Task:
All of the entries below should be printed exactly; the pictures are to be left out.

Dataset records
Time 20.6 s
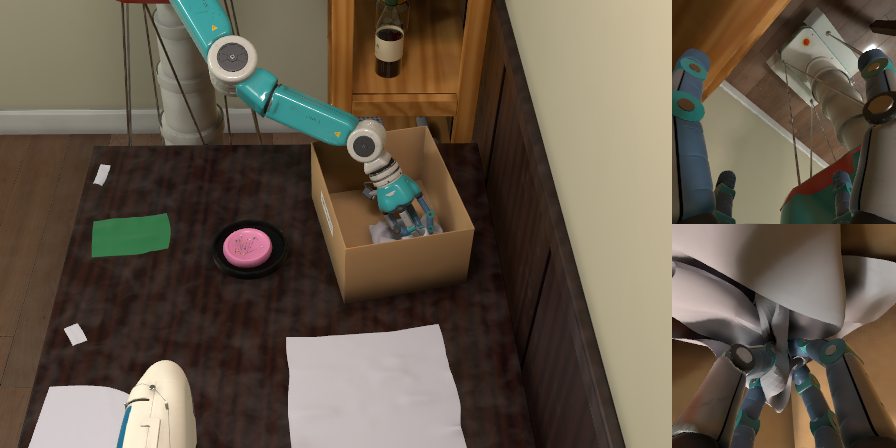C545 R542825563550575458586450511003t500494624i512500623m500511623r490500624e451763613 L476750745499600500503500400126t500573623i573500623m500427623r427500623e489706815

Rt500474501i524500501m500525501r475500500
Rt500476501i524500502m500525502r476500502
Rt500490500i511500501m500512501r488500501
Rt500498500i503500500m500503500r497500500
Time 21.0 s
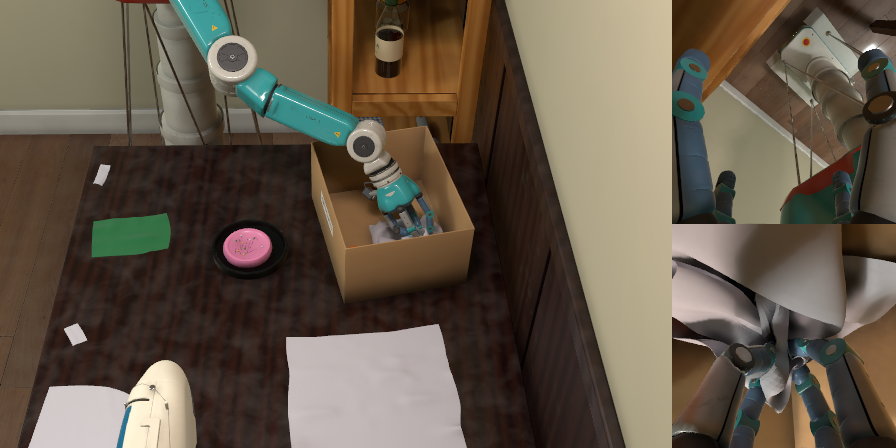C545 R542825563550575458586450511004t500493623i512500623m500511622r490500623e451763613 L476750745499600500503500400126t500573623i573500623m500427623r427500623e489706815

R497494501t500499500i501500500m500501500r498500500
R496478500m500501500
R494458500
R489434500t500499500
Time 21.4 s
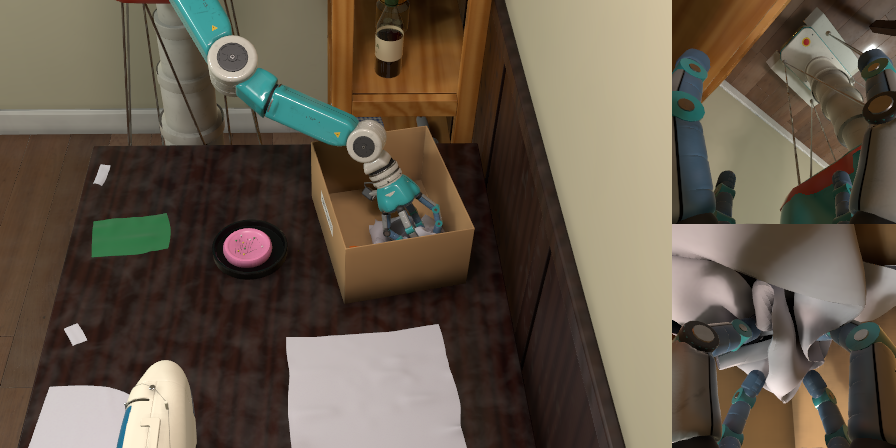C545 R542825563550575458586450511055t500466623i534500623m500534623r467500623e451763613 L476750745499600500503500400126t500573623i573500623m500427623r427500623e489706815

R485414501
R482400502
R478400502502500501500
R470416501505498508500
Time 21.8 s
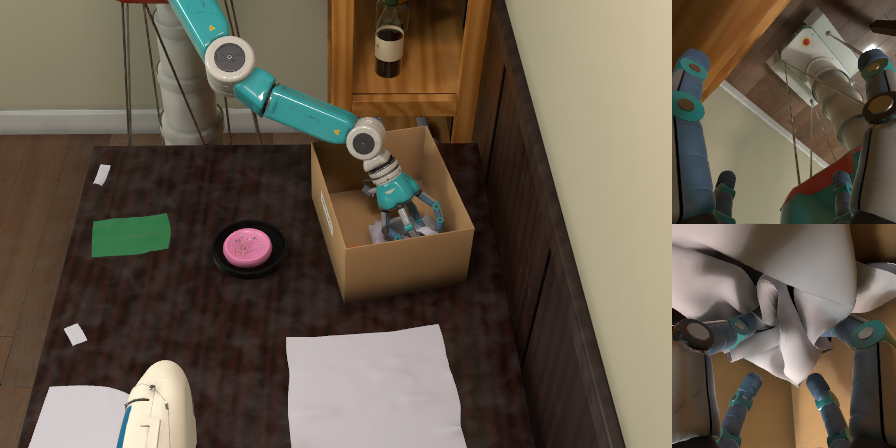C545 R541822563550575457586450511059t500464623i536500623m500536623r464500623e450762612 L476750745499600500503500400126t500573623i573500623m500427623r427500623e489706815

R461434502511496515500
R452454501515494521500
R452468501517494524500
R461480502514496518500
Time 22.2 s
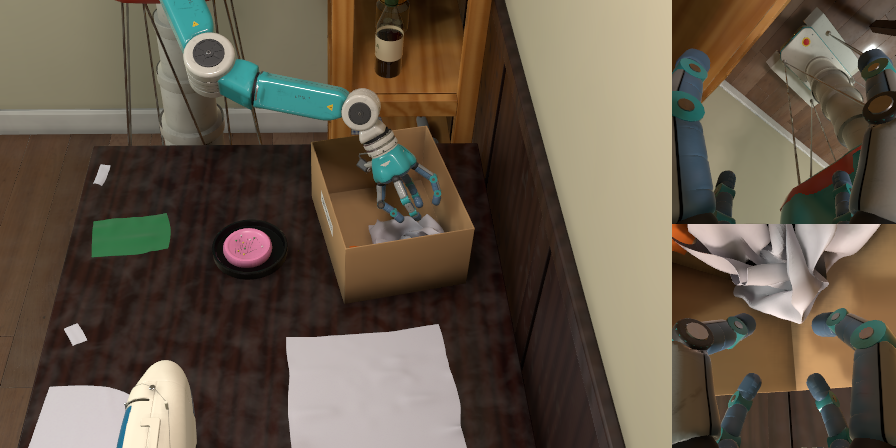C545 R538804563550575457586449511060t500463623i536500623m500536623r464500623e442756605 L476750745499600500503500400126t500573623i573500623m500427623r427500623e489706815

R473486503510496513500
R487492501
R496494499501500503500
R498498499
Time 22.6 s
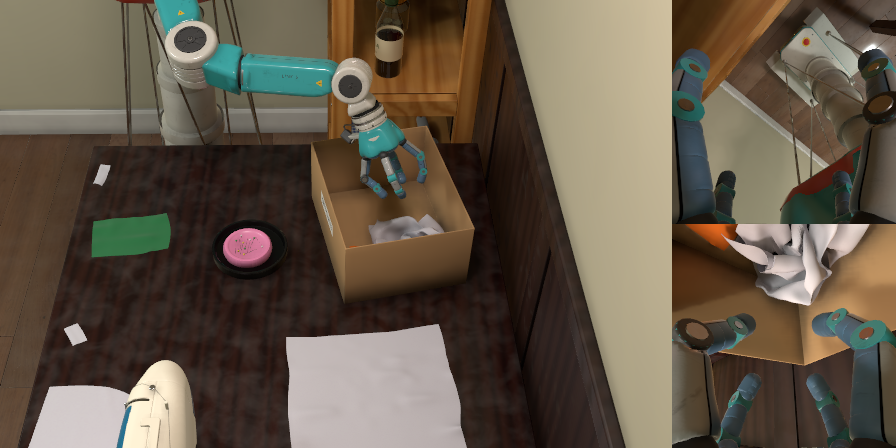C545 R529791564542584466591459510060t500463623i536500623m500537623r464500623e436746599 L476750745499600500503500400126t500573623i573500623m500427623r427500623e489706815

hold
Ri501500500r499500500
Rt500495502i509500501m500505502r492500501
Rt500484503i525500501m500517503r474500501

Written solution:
Time 20.6 s
C545 R542825563550575458586450511003t500494624i512500623m500511623r490500624e451763613 L476750745499600500503500400126t500573623i573500623m500427623r427500623e489706815

Rt500474501i524500501m500525501r475500500
Rt500476501i524500502m500525502r476500502
Rt500490500i511500501m500512501r488500501
Rt500498500i503500500m500503500r497500500
Time 21.0 s
C545 R542825563550575458586450511004t500493623i512500623m500511622r490500623e451763613 L476750745499600500503500400126t500573623i573500623m500427623r427500623e489706815

R497494501t500499500i501500500m500501500r498500500
R496478500m500501500
R494458500
R489434500t500499500
Time 21.4 s
C545 R542825563550575458586450511055t500466623i534500623m500534623r467500623e451763613 L476750745499600500503500400126t500573623i573500623m500427623r427500623e489706815

R485414501
R482400502
R478400502502500501500
R470416501505498508500
Time 21.8 s
C545 R541822563550575457586450511059t500464623i536500623m500536623r464500623e450762612 L476750745499600500503500400126t500573623i573500623m500427623r427500623e489706815

R461434502511496515500
R452454501515494521500
R452468501517494524500
R461480502514496518500
Time 22.2 s
C545 R538804563550575457586449511060t500463623i536500623m500536623r464500623e442756605 L476750745499600500503500400126t500573623i573500623m500427623r427500623e489706815

R473486503510496513500
R487492501
R496494499501500503500
R498498499
Time 22.6 s
C545 R529791564542584466591459510060t500463623i536500623m500537623r464500623e436746599 L476750745499600500503500400126t500573623i573500623m500427623r427500623e489706815

hold
Ri501500500r499500500
Rt500495502i509500501m500505502r492500501
Rt500484503i525500501m500517503r474500501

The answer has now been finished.